After Its Restoration Fail Inspired Comparisons to ‘Beast Jesus,’ This Statue of Saint George Has Been Triumphantly Un-Restored

The damage seems to have been undone, though the internet never forgets.

Image of Saint George after the restoration. Photo: Government of Navarra.

Spanish specialists have managed to fix a badly botched restoration that left a 500-year-old sculpture of Saint George looking like a cartoon character last year. It took three months and $37,000 to restore the statue to its former state.

The Church of San Miguel de Estella in the Spanish province of Navarre had hired a local company to restore the figure, a classical depiction of the Christian martyr on horseback clad in armor and fighting a dragon. But what was supposed to be a subtle intervention left the figure with garish pink skin, flat gray and red armor, and badly painted eyes.

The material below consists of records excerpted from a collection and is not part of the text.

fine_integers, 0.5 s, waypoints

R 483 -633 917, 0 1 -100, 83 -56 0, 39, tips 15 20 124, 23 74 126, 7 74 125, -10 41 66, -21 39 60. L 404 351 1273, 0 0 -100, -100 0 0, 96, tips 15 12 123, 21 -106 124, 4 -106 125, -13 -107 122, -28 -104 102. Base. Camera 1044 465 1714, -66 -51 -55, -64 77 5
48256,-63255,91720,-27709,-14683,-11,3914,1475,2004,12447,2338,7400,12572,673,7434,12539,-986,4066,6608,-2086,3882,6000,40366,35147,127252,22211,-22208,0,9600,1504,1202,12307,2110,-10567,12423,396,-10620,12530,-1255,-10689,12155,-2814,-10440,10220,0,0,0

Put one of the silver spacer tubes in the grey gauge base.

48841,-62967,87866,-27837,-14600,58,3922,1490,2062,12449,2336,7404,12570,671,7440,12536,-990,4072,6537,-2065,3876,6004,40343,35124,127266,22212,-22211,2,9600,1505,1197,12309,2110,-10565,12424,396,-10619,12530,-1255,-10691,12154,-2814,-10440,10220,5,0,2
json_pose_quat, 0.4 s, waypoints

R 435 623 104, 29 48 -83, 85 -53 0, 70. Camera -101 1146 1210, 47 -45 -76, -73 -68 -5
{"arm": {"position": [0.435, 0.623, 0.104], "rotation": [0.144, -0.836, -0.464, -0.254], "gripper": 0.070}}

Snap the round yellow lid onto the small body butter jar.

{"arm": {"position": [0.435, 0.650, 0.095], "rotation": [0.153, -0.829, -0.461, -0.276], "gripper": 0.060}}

Images of the restoration fail quickly went viral online. It was one in a strong of bad restorations that ricocheted around the web, from Ecce Homo, a comically oversimplified fresco that became known as “Beast Jesus” following an intervention by an amateur restorer, to a day-glo makeover given to a 15th-century religious shrine.

(In the case of Ecce Homo, the outlandishly bad paint job inspired an arts center, an opera, a documentary film, and countless Halloween costumes, bringing an unexpected influx of cash and tourists to its tiny Spanish town. But it appears cartoon Saint George didn’t have the same kind of pull.)

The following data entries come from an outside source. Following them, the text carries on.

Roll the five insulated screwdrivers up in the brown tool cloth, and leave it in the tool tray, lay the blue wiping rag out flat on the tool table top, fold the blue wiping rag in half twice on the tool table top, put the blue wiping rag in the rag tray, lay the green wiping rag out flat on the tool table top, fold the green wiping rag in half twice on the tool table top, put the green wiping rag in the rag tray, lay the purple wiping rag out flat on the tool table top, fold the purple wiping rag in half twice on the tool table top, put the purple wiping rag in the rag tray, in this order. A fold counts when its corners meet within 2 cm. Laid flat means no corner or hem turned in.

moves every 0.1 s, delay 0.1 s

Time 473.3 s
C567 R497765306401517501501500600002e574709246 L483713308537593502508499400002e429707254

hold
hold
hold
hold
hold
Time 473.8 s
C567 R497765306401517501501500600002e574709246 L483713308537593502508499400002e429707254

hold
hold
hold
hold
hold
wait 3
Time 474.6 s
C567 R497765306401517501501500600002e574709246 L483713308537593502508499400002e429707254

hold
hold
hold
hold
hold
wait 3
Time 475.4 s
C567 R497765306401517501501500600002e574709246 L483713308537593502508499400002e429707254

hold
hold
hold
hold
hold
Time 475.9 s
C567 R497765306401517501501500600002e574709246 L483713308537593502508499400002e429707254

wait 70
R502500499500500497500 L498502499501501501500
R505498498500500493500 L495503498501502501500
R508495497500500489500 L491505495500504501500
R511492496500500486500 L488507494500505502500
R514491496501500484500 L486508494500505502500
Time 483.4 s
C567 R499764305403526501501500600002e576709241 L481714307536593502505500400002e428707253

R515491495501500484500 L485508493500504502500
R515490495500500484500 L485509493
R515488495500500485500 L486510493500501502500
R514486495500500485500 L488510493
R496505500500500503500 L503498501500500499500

Before and after a misguided restoration on the statue of St. George at Navarre, Spain's Church of San Miguel de Estella. Photo via Twitter.

Before and after a misguided restoration on the statue of St. George at Navarre, Spain’s Church of San Miguel de Estella. Photo via Twitter.

The local Spanish government quickly stepped in after the unfortunate restoration of Saint George made headlines. Together with the church, the government had the sculpture moved to an archeological facility to begin work on a re-restoration. The church paid for the repairs.

There was concern that because the apparently amateur restorers had used incorrect paint, little of the 16th-century polychrome underneath would be retrievable. However, after painstaking work, specialists managed to uncover the original material. They studied existing photos and examined X-rays to both see and salvage the paint, in its Hispano-Flemish gothic style, under the new coat.

“It’s been a long process because we had to do preliminary tests and take samples to see how we could go about cleaning it and to determine which would be the best materials and methods,” Carlos Martínez Álava, head of the Navarre government’s historic heritage department, told the Guardian. “Today, the statue has the same colors it had before last year’s extremely unfortunate intervention. But we know that we’ve lost part of the original paint along the way.” Authorities are hoping to return the work to the church in the coming days.

The church and the company that mishandled the first restoration were each fined €6,000 ($6,840). The sculpture is cultural property of the province, so any alterations should have been cleared by authorities.